Modi’s second year followed in much the same fashion, with a ground-breaking visit to Bangladesh, a swing throughCentral Asia, a long overdue visit to Afghanistan, and a renewed focus on the Middle East or West Asia. It also included a surprise stopover in Pakistan, a trip no Indian prime minister had managed since 2004. In addition, Modi has in his first two years played host in India to most of the world’s top leaders, including those of the United States, China, Russia, France, Japan, and Germany. He also hosted a landmark India-Africa Forum Summit last November that involved 41 heads of state and government.
Despite this flurry of activity, several commentators have been left disappointed by Modi’s – and India’s – handling of international relations. My Brookings India colleague W.P.S. Sidhu has pointed to a lack of strategic vision, and describes Modi’s various foreign policy initiatives – such as Neighbourhood First and Act East – as “vacuous.” While commending the prime minister’s sound instincts, initiative, and energy, former foreign secretary Shyam Saran has lamented the lack of an overall national security strategy and criticised the priority granted showmanship over substance. Meanwhile, Rajesh Rajagopalan of Jawaharlal Nehru University has expressed disappointment with the lack of new ideas and synergy and his colleague Happymon Jacob has faulted New Delhi’s bullying and poor imagination for bad relations with its neighbours.
Much of this criticism is perplexing. Ambiguity and deniability have value in foreign affairs. As a consequence, neither this Indian government nor any of its predecessors have ever explicitly spelled out their strategic intentions in a single document, although there are plenty of public statements that offer a good indication of the government’s outlook. These public articulations, combined with the nature, outcomes, and timings of Modi’s diplomatic activities, offer a clear picture of India’s priorities and strategic objectives. They are essentially five-fold:
Prioritizing an integrated neighbourhood; “Neighbourhood First.”
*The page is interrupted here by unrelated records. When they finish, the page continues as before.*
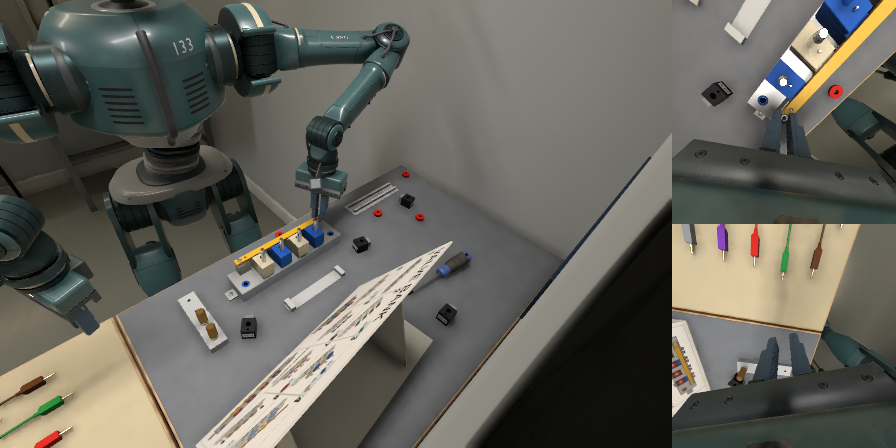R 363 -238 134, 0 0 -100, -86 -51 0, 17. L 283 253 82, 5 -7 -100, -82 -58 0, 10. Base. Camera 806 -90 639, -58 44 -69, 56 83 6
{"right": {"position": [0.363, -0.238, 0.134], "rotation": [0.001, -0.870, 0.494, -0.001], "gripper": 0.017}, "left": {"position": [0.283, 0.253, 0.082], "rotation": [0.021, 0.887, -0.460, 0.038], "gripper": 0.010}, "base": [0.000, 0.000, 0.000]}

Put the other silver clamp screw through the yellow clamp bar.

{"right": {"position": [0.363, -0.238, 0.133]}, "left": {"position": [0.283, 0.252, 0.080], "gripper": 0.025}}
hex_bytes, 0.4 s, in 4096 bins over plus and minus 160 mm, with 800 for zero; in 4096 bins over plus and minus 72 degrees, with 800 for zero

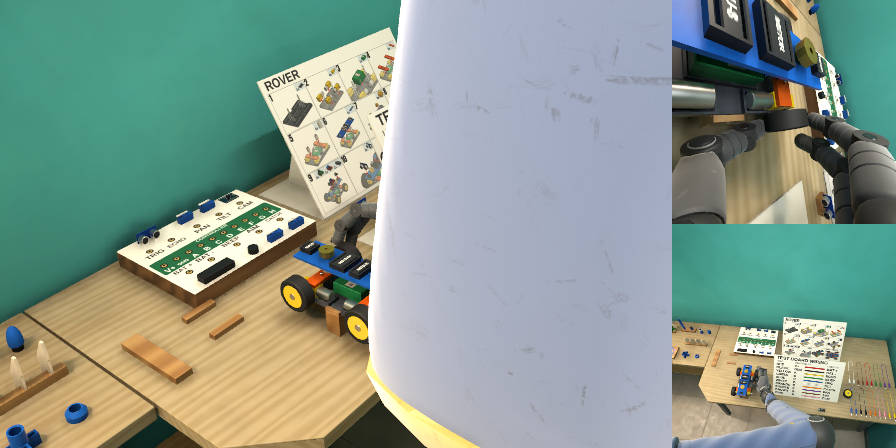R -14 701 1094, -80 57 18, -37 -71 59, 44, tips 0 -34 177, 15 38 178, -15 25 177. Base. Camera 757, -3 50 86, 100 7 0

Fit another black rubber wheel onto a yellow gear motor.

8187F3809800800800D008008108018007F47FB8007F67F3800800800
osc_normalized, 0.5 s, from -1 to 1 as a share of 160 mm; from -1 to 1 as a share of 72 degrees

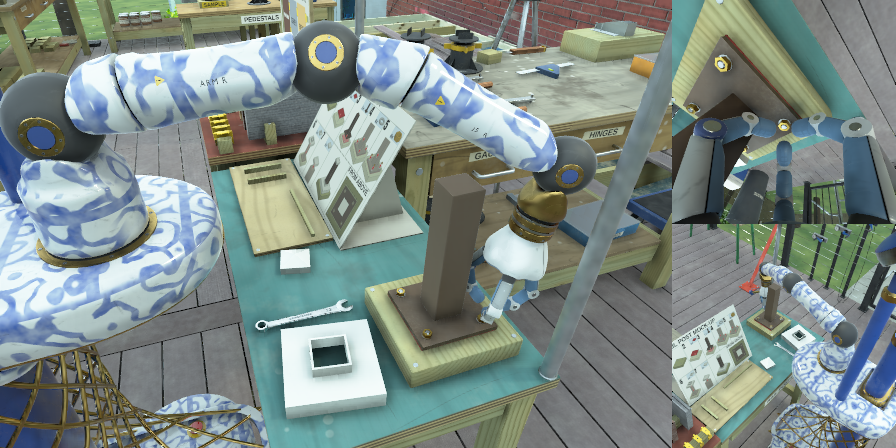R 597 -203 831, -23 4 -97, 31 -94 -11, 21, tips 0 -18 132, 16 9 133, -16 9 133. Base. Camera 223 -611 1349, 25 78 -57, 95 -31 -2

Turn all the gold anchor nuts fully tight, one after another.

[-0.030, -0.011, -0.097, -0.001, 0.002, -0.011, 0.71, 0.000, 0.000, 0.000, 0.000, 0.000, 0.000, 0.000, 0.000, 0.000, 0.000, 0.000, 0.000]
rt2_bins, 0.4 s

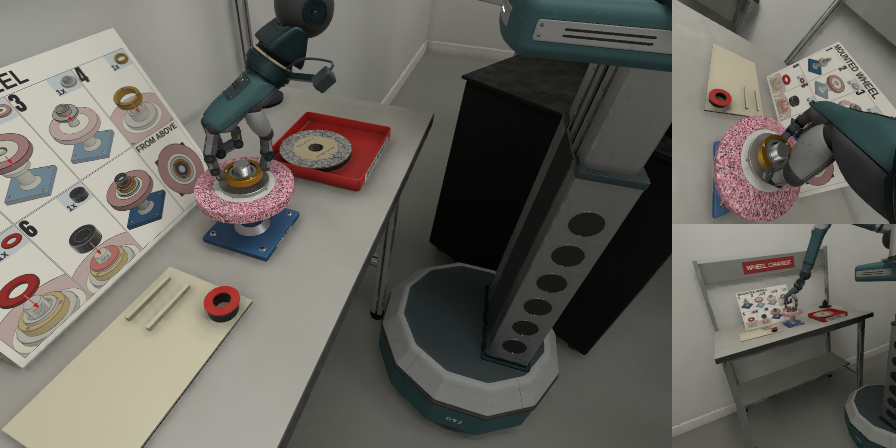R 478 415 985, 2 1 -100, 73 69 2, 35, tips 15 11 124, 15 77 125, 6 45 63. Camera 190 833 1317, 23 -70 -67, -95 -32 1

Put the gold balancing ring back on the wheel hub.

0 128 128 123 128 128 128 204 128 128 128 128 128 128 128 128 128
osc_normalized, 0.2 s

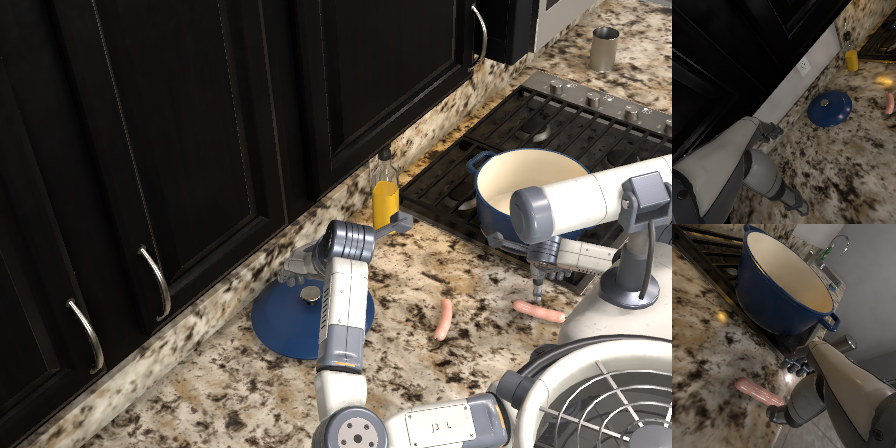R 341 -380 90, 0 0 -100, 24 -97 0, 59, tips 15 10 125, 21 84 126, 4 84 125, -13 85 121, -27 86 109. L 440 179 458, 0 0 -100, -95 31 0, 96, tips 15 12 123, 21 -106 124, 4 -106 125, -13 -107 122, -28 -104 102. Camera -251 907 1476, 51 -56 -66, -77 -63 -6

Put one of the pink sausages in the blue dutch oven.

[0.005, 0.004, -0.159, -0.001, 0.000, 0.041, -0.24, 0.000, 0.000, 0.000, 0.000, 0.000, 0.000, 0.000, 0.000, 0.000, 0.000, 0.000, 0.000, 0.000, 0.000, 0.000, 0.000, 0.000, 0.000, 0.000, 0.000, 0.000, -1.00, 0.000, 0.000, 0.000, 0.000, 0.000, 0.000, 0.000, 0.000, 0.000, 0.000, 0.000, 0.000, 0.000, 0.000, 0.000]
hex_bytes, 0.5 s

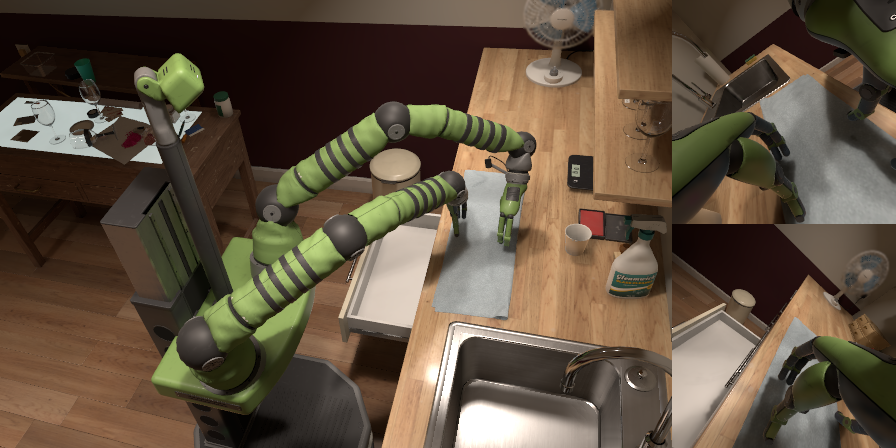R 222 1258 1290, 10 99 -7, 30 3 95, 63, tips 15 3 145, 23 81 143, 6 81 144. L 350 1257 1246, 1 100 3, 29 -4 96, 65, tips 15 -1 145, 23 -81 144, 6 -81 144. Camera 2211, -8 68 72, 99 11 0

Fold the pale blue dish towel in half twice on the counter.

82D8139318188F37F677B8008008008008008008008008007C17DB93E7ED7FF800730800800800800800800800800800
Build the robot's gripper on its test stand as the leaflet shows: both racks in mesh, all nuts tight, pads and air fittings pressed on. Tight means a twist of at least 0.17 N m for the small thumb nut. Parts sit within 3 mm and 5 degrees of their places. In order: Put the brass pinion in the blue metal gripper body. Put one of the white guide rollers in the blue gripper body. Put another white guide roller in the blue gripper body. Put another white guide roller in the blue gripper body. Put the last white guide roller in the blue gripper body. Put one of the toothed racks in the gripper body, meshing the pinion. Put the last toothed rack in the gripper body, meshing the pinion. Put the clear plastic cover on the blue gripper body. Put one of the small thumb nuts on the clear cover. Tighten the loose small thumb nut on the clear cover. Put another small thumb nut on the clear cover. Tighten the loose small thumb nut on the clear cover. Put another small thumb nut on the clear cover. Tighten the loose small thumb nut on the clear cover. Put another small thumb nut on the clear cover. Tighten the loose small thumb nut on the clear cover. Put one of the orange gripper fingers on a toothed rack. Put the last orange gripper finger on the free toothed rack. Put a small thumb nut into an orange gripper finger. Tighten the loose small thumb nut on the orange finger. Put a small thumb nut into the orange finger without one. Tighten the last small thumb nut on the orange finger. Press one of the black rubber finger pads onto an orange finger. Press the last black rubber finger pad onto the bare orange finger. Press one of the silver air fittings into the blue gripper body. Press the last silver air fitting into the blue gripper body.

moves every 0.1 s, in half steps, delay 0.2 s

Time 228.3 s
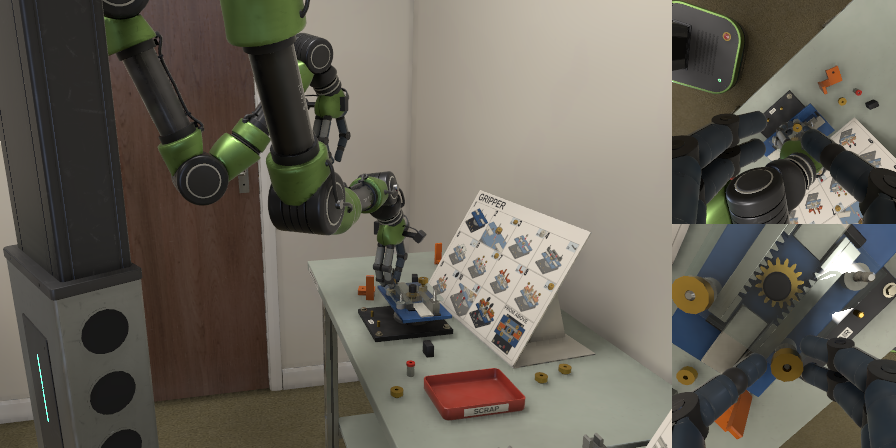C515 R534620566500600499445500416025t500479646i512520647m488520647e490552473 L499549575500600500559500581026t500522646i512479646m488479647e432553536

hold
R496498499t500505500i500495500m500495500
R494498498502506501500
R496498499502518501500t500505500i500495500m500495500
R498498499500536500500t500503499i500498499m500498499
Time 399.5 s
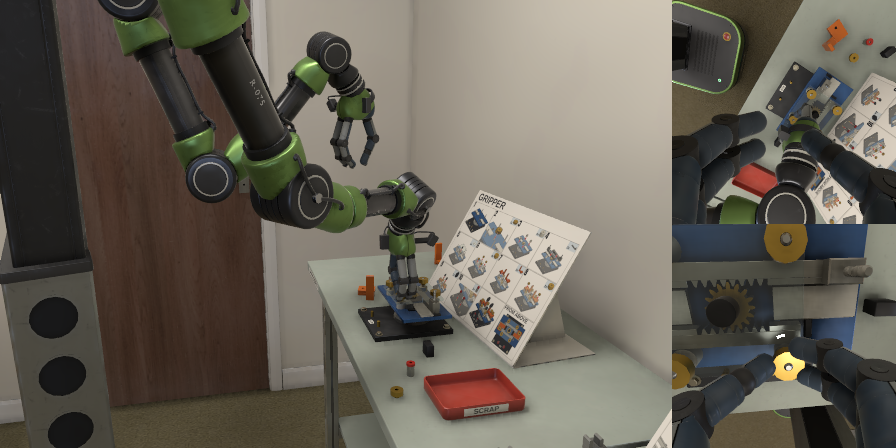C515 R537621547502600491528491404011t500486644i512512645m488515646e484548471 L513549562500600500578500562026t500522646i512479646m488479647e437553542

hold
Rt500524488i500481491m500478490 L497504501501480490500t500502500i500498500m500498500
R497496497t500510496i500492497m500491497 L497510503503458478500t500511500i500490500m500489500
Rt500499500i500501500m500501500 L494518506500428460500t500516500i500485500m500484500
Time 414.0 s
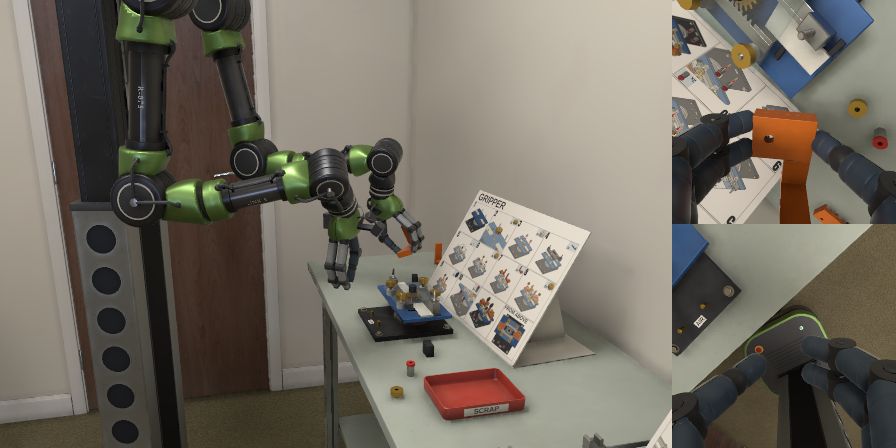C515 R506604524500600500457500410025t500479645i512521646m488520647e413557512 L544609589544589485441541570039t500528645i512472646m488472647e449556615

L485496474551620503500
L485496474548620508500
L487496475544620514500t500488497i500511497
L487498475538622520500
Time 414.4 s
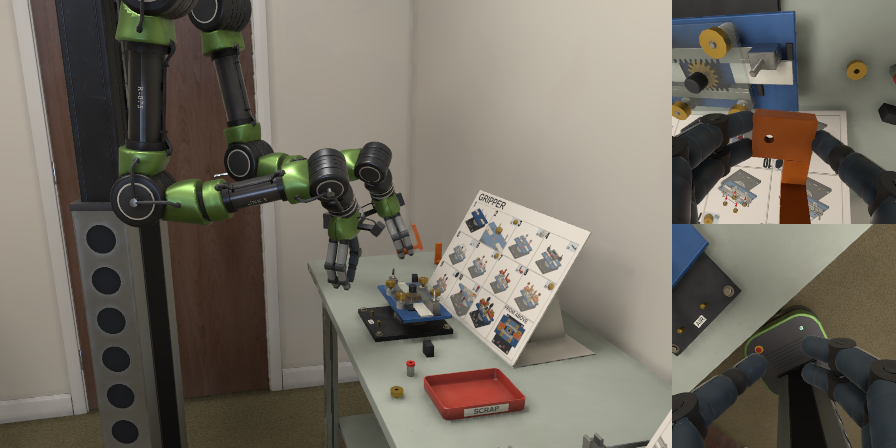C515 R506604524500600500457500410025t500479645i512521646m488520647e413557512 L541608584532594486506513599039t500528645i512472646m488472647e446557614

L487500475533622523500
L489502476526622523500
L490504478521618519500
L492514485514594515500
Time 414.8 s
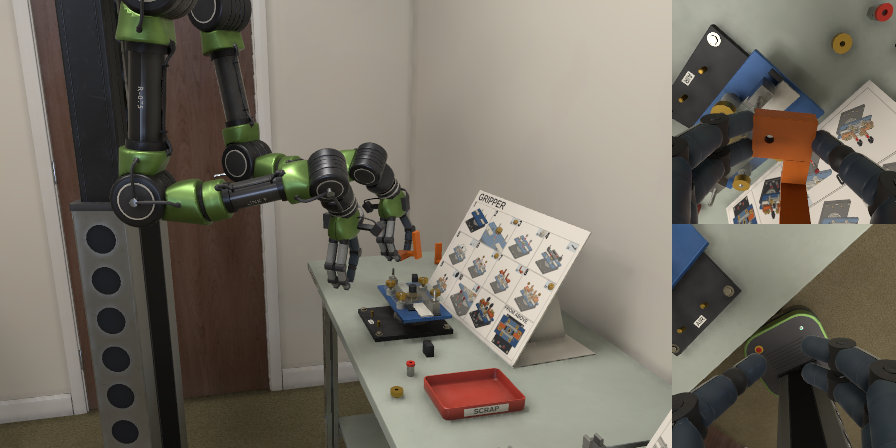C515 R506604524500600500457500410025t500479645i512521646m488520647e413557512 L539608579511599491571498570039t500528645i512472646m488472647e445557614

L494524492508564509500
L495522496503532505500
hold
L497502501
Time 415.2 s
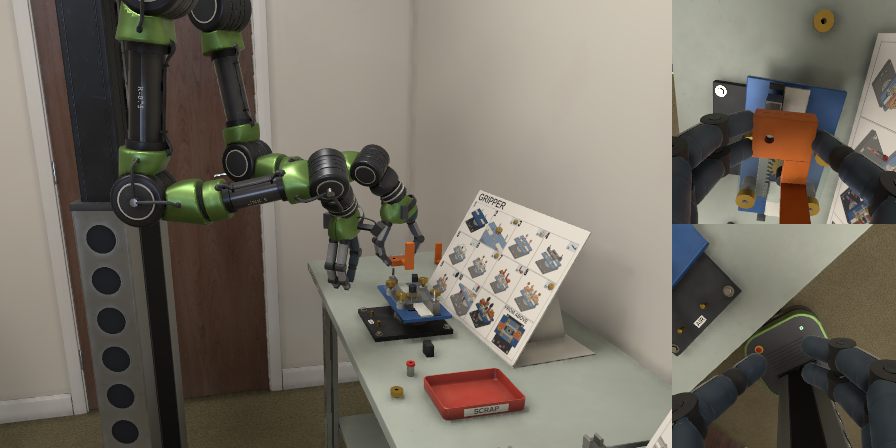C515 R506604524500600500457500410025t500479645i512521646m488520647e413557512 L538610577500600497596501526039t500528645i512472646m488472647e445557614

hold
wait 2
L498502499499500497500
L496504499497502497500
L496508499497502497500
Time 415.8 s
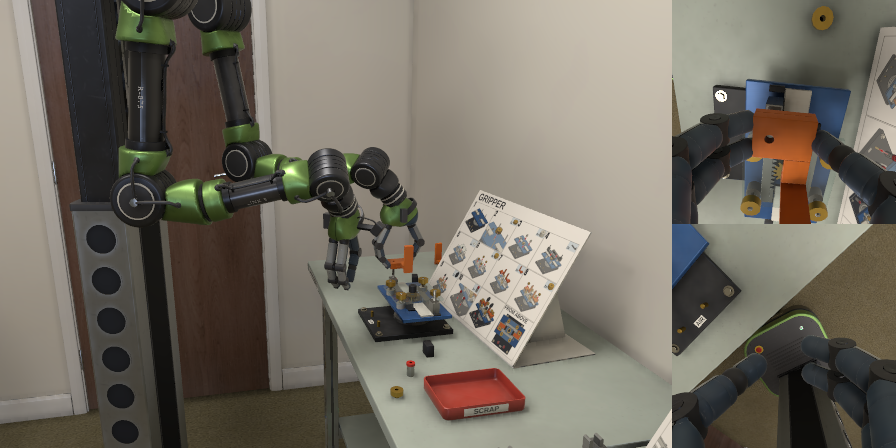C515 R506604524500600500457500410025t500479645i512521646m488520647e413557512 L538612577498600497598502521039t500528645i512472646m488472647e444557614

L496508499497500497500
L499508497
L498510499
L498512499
Leveraging international partnerships to promote India’s domestic development.
Ensuring a stable and multipolar balance of power in the Indo-Pacific; “Act East.”
Dissuading Pakistan from supporting terrorism.
Advancing Indian representation and leadership on matters of global governance.
These are the yardsticks against which the international activities of this government – or, for that matter, any Indian government – should be measured. In each case, it is important to assess the progress made, the setbacks experienced, and the long-term or structural challenges that will continue to confront India.
1. Neighbourhood First: Improving connectivity, mitigating nationalism
The approach called ‘Neighbourhood First’ – a phrase adopted by the Indian government – is meant to indicate four things. The first is New Delhi’s willingness to give political and diplomatic priority to its immediate neighbours and the Indian Ocean island states. The second is to provide neighbours with support, as needed, in the form of resources, equipment, and training. The third, and perhaps most important, is greater connectivity and integration, so as to improve the free flow of goods, people, energy, capital, and information. The fourth is to promote a model of India-led regionalism with which its neighbours are comfortable.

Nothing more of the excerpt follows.